Proyek Jalan Di Rantau Rasau Tanpa Standar  K3

Tanjabtim,Rakjat.com - Pekerjaan proyek yang berlokasi di jalan Jendral Sudirman Desa Rantau Rasau 2 Kecamatan Rantau Rasau Kabupaten Tanjung Jabung Timur Jambi, di duga melanggar hukum dan tidak mengindahkan keselamatan kerja (K3).

Sebelumnya media ini juga merilis berita beberapa jam yang lalu dengan judul "Aneh...Pekerjaan Proyek Di Rantau Rasau Berbeda Penempatan.

Dengan pemberitaan itu hingga mengundang opini pembaca,namun ada hal yang perlu di sampaikan saat Jurnalis pada media ini melakukan Investigasi pada pekerjaan Proyek tersebut,bahwa Lokasi tersebut yang sesuai tercantum pada papan informasi pekerjaan peningkatan jalan pasar Bangun Karya tahap 2.Lokasi Kec.Rantau Rasau dengan nomor kontrak 39/SPK/BM/DPUPR-TJT/APBD/2023.Tanggal kontrak 24 Juli 2023,sumber Dana APBD Kabupaten Tanjung Jabung Timur tahun 2023,Nilai Kontrak : Rp.3.136.728.000.00 waktu pelaksanaan :120 Hari Kalender,penyedia Jasa CV.TOGGLE REKAYASA  dengan Konsultan supervisi : CV. PRADIPTA KARYA CONSULTAN.

Sesuai investigasi dilapangan Kontraktor pelaksana tidak memasang rambu pengatur jalan untuk para pengguna jalan ( Red -jalan alternatif) tidak menggunakan helm standar kerja,sepatu Safety dan perlengkapan lain tidak sesuai standard yang harus di terapkan oleh setiap Perusahaan.
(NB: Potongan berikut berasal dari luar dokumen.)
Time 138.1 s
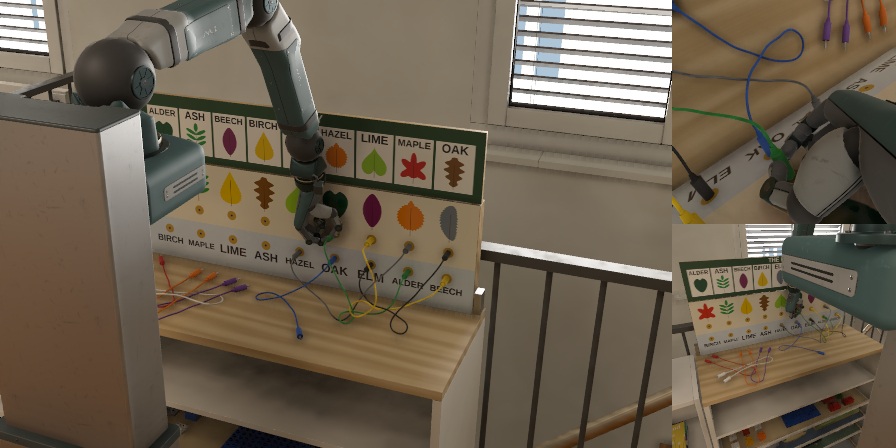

Harusnya Setiap kontraktor dapat memikirkan keselamatan dan kesehatan para pekerja. Kontraktor jangan semaunya sendiri,hal ini harusnya mendapat sanksi.

Sesuai peraturan Undang-Undang No. 13 Tahun 2003 tentang ketenagakerjaan dan Undang-Undang (UU) No.1 Tahun 1970 tentang K3, setiap perusahaan wajib mengutamakan K3. Jika tidak, maka perusahaan harus bersiap menerima sanksi sesuai aturan yang berlaku.
Standar K3 ini sudah merupakan kewajiban yang harus dijalankan perusahaan. Kalau ada perusahaan yang membandel, ya mereka harus diberi sanksi. Bisa sanksi mencabut izin perusahaan atau sanksi lainnya sesuai aturan perundang-undangan.
Atas dasar informasi melalui media ini agar pemerintah terkait serta pihak penegak hukum untuk dapat memberikan sanksi tegas kepada perusahaan kontraktor yang tidak mematuhi K3. Kelalaian seperti ini dapat dikenakan sanksi administrasi, sanksi teguran hingga sanksi pidana seperti yang diamanatkan dalam undang-undang yang berlaku.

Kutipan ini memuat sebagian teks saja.